伊予三島から次の観音寺までのJR運賃はいくらだったか、メモを取り忘れた。とりあえず300円ほどとしておこう。この移動時に、私の遍路行も四国最後の讃岐路に入った。午後3時過ぎに観音寺駅からほど近い遍路宿Iに着いたところ、八十年配のご主人が「ここに荷物を置いて六十八番神恵院(ジンネイン)と六十九番観音寺(カンノンジ)にお参りしてきなさい」とおっしゃるので、疲れてはいたがその通りにした。

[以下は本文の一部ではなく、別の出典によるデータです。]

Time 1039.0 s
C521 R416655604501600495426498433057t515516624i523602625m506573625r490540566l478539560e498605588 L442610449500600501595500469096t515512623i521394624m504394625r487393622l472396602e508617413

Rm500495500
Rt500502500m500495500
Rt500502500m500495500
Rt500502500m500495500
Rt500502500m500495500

宿から徒歩で30分ほどかかるこの二つの寺は何と同じ境内に隣合わせとなっており、罰当たりな言い方ながら、巡拝するにはきわめて効率的だ。当初予定では翌日に参拝するつもりであったので、宿のご主人の言われる通りにして何か得をした気分になった。近くには銭形平次の投げ銭である“寛永通宝”を模した砂の造形があるとのことだったが、日が暮れかけ道を聞く人も見当たらず、面倒になって見物しなかった。観音寺は伝統ある門前町で落ち着いた街並みだが、隣の伊予三島の製紙会社のような有力雇用先が乏しいようで、メインストリートとおぼしき商店街ではシャッターを閉ざしたところが目立つ。
I旅館は相当に歴史のありそうな、部屋数もかなりある遍路宿だが、今治のS旅館よりさらに年輩の夫婦が細々と営んでおり、息子さんが跡取りにはならぬとのことで、寂しさを漂わせていた。この日の歩行は15,000歩、11km。宿泊代一泊二食付き6,500円。